Erysimum merxmuelleri

Scientific classification
- Kingdom: Plantae
- Clade: Tracheophytes
- Clade: Angiosperms
- Clade: Eudicots
- Clade: Rosids
- Order: Brassicales
- Family: Brassicaceae
- Genus: Erysimum
- Species: E. merxmuelleri
- Binomial name: Erysimum merxmuelleri Polatschek
- Synonyms: Erysimum nevadense subsp. merxmuelleri (Polatschek) P.W.Ball;

= Erysimum merxmuelleri =

- Authority: Polatschek
- Synonyms: Erysimum nevadense subsp. merxmuelleri (Polatschek) P.W.Ball

Species of flowering plant

Erysimum merxmuelleri is a biennial or short-lived perennial plant native from eastern Portugal to western Spain.
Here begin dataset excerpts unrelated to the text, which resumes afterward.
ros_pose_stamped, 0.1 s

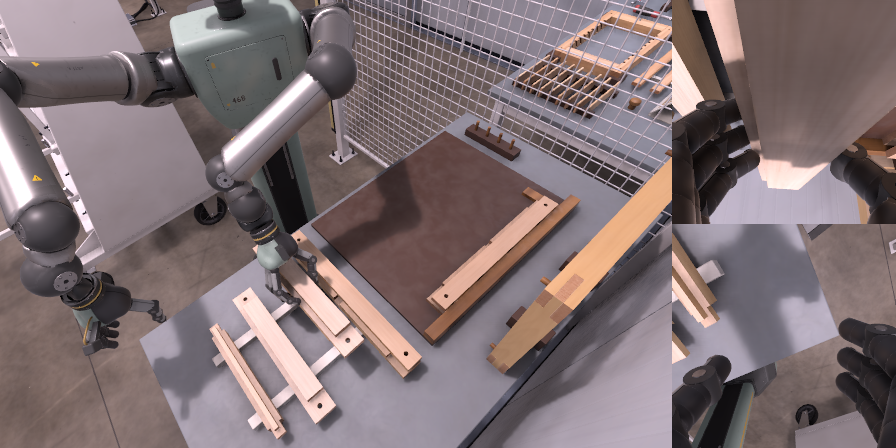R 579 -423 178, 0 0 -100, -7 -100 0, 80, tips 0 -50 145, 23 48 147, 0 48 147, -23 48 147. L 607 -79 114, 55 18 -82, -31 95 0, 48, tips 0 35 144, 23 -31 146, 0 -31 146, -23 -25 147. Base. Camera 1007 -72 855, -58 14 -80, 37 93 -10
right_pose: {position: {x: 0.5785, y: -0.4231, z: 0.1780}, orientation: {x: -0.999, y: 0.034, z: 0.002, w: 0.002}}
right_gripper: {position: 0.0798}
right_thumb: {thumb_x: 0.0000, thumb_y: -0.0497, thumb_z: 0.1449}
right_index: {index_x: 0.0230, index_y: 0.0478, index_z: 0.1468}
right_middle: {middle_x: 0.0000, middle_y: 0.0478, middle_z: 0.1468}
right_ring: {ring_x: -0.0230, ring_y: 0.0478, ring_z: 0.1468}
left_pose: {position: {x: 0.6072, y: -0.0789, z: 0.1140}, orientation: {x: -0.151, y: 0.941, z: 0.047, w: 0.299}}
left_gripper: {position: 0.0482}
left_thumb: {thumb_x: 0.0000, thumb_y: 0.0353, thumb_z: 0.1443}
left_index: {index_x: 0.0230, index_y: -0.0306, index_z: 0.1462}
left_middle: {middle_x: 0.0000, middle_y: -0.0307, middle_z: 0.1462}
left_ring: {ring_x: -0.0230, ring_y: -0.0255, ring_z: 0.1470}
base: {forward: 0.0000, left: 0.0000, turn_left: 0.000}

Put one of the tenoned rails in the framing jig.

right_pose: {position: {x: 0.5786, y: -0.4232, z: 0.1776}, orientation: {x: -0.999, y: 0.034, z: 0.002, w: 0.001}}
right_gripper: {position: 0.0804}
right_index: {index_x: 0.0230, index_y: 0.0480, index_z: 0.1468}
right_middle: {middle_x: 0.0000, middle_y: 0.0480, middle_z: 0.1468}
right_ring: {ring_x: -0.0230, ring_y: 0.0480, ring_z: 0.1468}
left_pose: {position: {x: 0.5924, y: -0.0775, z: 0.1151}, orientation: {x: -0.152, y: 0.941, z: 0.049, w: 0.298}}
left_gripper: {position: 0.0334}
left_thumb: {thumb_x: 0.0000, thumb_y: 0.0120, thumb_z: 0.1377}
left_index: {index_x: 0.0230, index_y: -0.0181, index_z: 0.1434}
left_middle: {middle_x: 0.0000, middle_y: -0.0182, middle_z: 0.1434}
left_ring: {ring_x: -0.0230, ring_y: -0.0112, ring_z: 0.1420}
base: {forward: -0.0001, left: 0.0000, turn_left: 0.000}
It has been treated as one of a complex of six species making up the nevadense group, or as Erysimum nevadense subsp. merxmuelleri.

==Taxonomy==
Erysimum merxmuelleri was one of a number of new Erysimum species first described by Adolf Polatschek in 1979. Six of these, including E. merxmuelleri, were considered to be closely related and were reduced to subspecies of E. nevadense in Flora Europaea, a decision explained by Peter William Ball in 1990. The six were treated as separate species making up the E. nevadense group or complex in Flora Iberica in 1993. A molecular phylogenetic study published in 2014 included four of the species, although not E. merxmuelleri. The study did not support the view that the four were closely related, and authors concluded that the E. nevadense group did not have phylogenetic support.